こういう映画は観始めてから失敗した、時間の無駄になっちゃう、と思いながらそれでも最後まで観てしまう、というケースが少なくないのだが、本作はそこまで捨てたものでもない。
実際、劇場公開時に〈スクリーン〉に掲載された双葉十三郎の批評『ぼくの採点表』、マカロニウエスタンの虎の巻とも言える二階堂卓也の著書『マカロニアクション大全』でもそこそこの評価を得ている。

牧場主トーマス・フェルトン(レスリー・ダニエル)の妻サマンタ(ロザルバ・ネリ)は兄ペドロ(ルイジ・ヴァンヌッキ)と謀り、莫大な財産目当てに夫トーマスを殺す。
サマンタはさらに、子供のいないトーマスが財産を甥のジョニー・ユマ(ダモン)に相続させようとしていたことを知り、昔の愛人キャラダイン(ローレンス・ドブキン)にユマの殺害を依頼する手紙を送った。

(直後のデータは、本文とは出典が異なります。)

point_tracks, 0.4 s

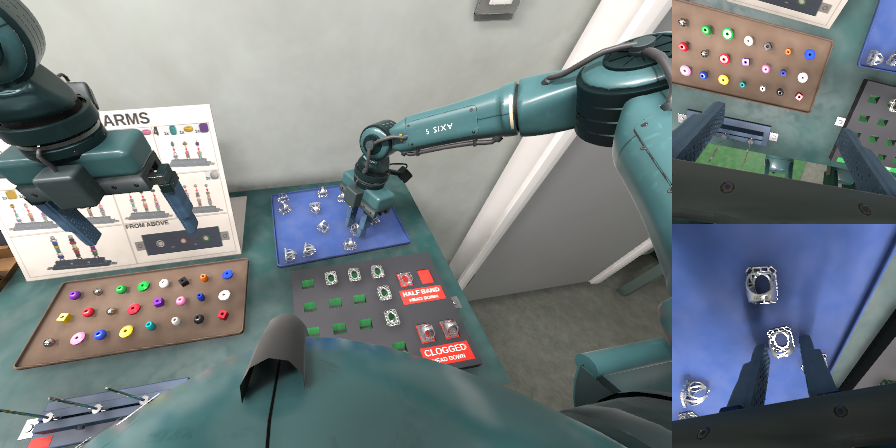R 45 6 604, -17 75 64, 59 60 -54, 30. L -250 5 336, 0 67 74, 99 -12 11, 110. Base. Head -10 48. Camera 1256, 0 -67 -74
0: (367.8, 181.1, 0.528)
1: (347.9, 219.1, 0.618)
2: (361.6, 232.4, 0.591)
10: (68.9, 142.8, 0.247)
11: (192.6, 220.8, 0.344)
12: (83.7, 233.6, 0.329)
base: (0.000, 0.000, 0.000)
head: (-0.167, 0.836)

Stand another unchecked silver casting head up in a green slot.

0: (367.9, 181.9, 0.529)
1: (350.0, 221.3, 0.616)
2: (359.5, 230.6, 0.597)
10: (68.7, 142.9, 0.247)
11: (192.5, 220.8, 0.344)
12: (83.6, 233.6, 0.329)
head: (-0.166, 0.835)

一方、ユマとキャラダインは偶然居合わせた酒場での乱闘騒ぎをきっかけに意気投合し、互いの拳銃とガンベルトを交換するほどの仲になる。
この交換したベルトのイニシャルが元でキャラダインと勘違いされたユマは、サマンタの使者から手紙を渡されると、そのままキャラダインと偽ってフェルトン家にやってきた。

クライマックスでは、ユマとキャラダインが協力し合って約20人のペドロ一味をバッタバッタと撃ち倒す。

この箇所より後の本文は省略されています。